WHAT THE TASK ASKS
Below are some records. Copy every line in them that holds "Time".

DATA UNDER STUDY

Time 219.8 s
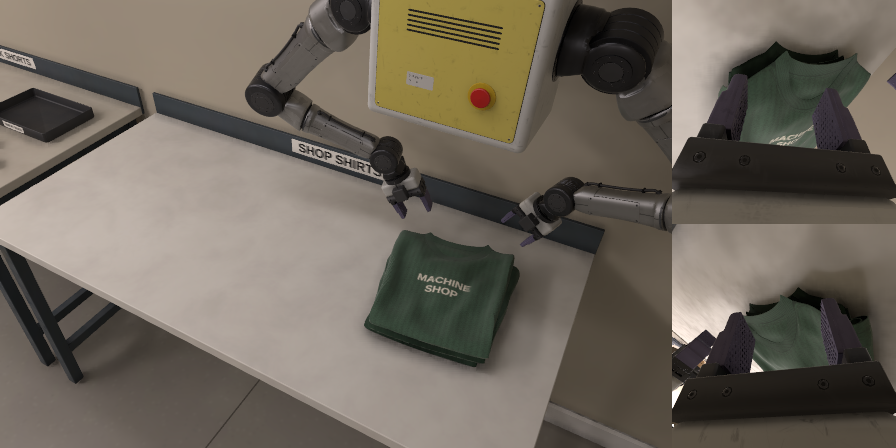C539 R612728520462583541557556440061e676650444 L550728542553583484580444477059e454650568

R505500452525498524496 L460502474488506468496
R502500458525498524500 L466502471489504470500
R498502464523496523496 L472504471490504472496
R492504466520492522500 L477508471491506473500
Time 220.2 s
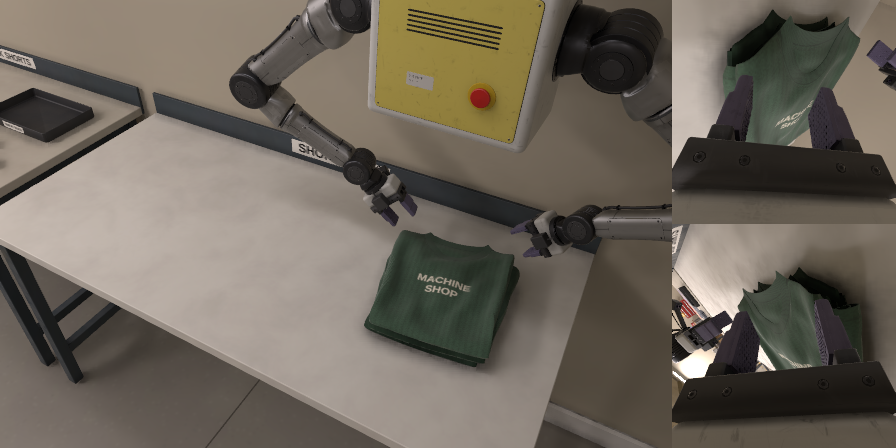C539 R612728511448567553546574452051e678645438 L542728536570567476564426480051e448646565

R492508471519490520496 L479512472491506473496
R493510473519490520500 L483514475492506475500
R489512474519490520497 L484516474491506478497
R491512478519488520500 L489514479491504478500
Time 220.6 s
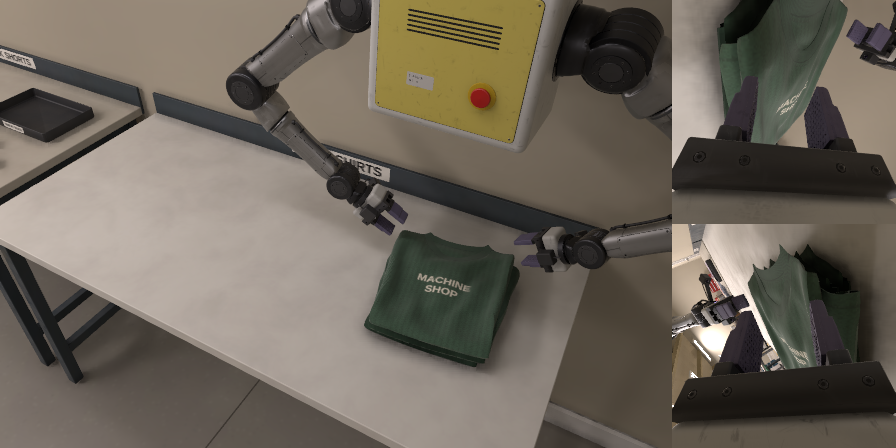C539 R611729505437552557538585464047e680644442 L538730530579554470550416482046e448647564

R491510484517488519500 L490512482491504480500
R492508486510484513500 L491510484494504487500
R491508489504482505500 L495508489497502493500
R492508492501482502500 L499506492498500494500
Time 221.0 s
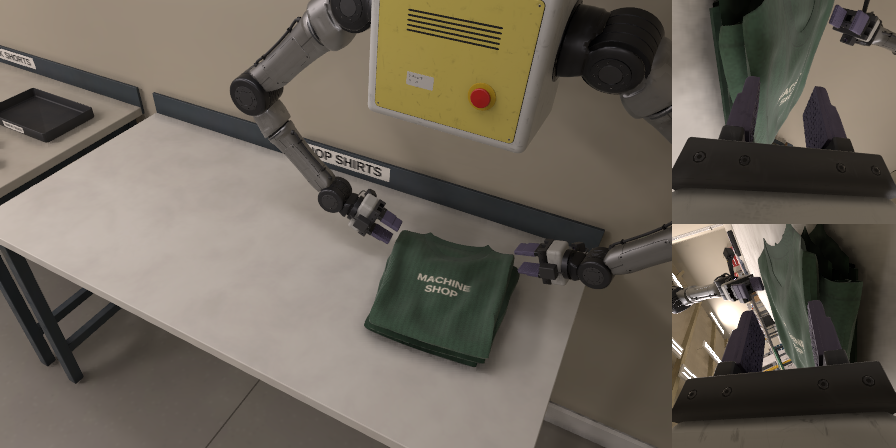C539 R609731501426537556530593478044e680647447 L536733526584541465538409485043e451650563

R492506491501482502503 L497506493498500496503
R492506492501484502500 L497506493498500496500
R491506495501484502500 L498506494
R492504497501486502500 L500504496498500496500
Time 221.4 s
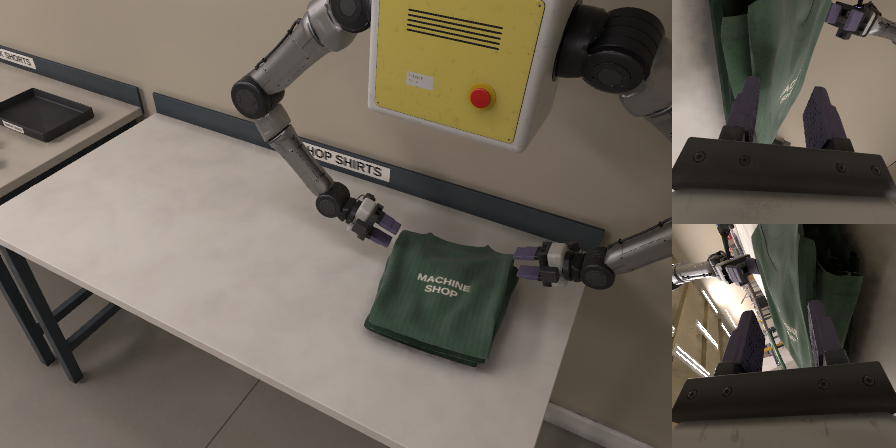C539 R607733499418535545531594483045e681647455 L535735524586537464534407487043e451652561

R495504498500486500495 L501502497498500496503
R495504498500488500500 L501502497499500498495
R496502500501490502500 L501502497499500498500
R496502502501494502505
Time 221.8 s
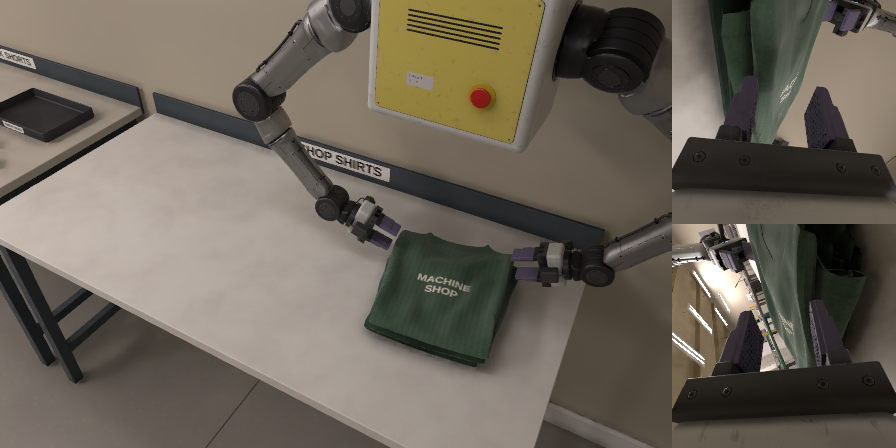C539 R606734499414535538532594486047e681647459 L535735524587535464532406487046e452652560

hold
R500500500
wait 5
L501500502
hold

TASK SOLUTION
Time 219.8 s
Time 220.2 s
Time 220.6 s
Time 221.0 s
Time 221.4 s
Time 221.8 s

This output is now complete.